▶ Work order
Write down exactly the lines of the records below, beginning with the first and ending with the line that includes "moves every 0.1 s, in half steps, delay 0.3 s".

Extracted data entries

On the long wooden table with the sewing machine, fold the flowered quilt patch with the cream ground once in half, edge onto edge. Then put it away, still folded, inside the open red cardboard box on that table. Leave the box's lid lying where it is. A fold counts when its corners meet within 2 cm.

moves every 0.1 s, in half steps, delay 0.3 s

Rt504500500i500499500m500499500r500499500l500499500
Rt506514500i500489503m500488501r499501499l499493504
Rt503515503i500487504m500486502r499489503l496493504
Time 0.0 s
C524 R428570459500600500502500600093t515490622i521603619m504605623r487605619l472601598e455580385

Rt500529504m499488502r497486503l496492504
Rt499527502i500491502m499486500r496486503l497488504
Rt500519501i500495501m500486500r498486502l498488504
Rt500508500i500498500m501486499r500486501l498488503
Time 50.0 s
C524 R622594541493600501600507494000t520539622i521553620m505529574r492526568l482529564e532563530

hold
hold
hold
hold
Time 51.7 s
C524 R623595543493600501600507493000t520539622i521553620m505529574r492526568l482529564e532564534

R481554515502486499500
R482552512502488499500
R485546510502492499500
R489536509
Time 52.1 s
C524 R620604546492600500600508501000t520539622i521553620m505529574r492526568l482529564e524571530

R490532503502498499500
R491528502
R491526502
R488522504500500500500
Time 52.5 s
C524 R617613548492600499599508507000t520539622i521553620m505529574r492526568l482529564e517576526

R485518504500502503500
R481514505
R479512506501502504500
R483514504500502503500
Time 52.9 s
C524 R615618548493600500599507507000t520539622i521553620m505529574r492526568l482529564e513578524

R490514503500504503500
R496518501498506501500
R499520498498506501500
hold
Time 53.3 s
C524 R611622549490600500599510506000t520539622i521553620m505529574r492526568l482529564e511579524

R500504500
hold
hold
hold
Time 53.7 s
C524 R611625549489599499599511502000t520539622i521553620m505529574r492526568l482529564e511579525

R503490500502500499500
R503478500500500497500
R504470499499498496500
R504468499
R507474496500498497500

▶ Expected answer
On the long wooden table with the sewing machine, fold the flowered quilt patch with the cream ground once in half, edge onto edge. Then put it away, still folded, inside the open red cardboard box on that table. Leave the box's lid lying where it is. A fold counts when its corners meet within 2 cm.

moves every 0.1 s, in half steps, delay 0.3 s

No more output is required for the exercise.